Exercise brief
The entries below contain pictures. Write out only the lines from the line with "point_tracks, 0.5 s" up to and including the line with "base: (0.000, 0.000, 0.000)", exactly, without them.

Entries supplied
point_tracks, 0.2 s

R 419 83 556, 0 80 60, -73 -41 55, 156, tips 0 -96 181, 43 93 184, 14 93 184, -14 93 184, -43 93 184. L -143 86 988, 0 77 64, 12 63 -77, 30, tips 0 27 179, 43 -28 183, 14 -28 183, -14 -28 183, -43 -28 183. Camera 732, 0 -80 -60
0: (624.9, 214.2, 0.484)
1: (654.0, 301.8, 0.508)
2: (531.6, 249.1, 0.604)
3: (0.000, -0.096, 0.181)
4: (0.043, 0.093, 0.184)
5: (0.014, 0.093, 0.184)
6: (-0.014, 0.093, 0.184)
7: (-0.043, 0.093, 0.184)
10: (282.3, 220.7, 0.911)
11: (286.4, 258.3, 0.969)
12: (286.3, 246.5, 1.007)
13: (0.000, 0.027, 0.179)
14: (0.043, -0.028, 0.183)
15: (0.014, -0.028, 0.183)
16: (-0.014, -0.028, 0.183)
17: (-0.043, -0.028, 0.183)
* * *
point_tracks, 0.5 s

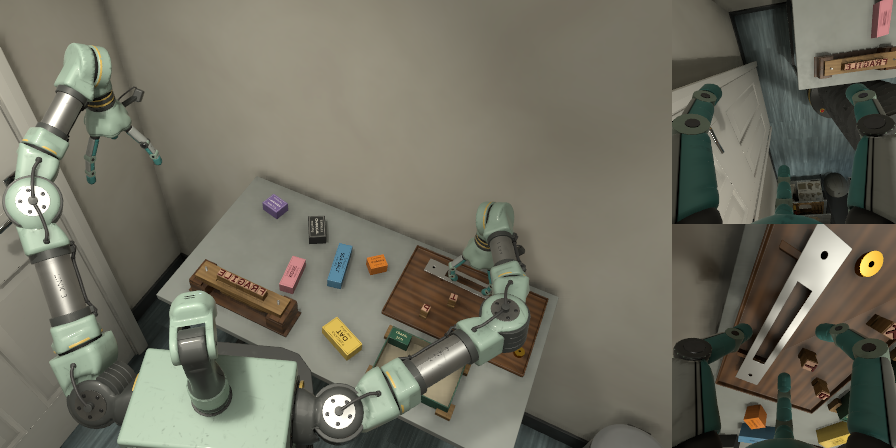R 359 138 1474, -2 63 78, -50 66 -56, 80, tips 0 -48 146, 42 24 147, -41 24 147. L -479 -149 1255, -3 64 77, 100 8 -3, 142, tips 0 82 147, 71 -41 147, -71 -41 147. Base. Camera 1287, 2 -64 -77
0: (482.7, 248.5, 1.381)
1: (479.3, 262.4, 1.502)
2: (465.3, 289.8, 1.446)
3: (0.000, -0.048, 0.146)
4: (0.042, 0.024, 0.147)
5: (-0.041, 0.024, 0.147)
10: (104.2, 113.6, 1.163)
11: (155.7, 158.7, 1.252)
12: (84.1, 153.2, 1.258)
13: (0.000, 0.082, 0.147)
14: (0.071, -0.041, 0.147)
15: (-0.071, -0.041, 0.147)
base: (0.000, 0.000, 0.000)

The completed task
point_tracks, 0.5 s

R 359 138 1474, -2 63 78, -50 66 -56, 80, tips 0 -48 146, 42 24 147, -41 24 147. L -479 -149 1255, -3 64 77, 100 8 -3, 142, tips 0 82 147, 71 -41 147, -71 -41 147. Base. Camera 1287, 2 -64 -77
0: (482.7, 248.5, 1.381)
1: (479.3, 262.4, 1.502)
2: (465.3, 289.8, 1.446)
3: (0.000, -0.048, 0.146)
4: (0.042, 0.024, 0.147)
5: (-0.041, 0.024, 0.147)
10: (104.2, 113.6, 1.163)
11: (155.7, 158.7, 1.252)
12: (84.1, 153.2, 1.258)
13: (0.000, 0.082, 0.147)
14: (0.071, -0.041, 0.147)
15: (-0.071, -0.041, 0.147)
base: (0.000, 0.000, 0.000)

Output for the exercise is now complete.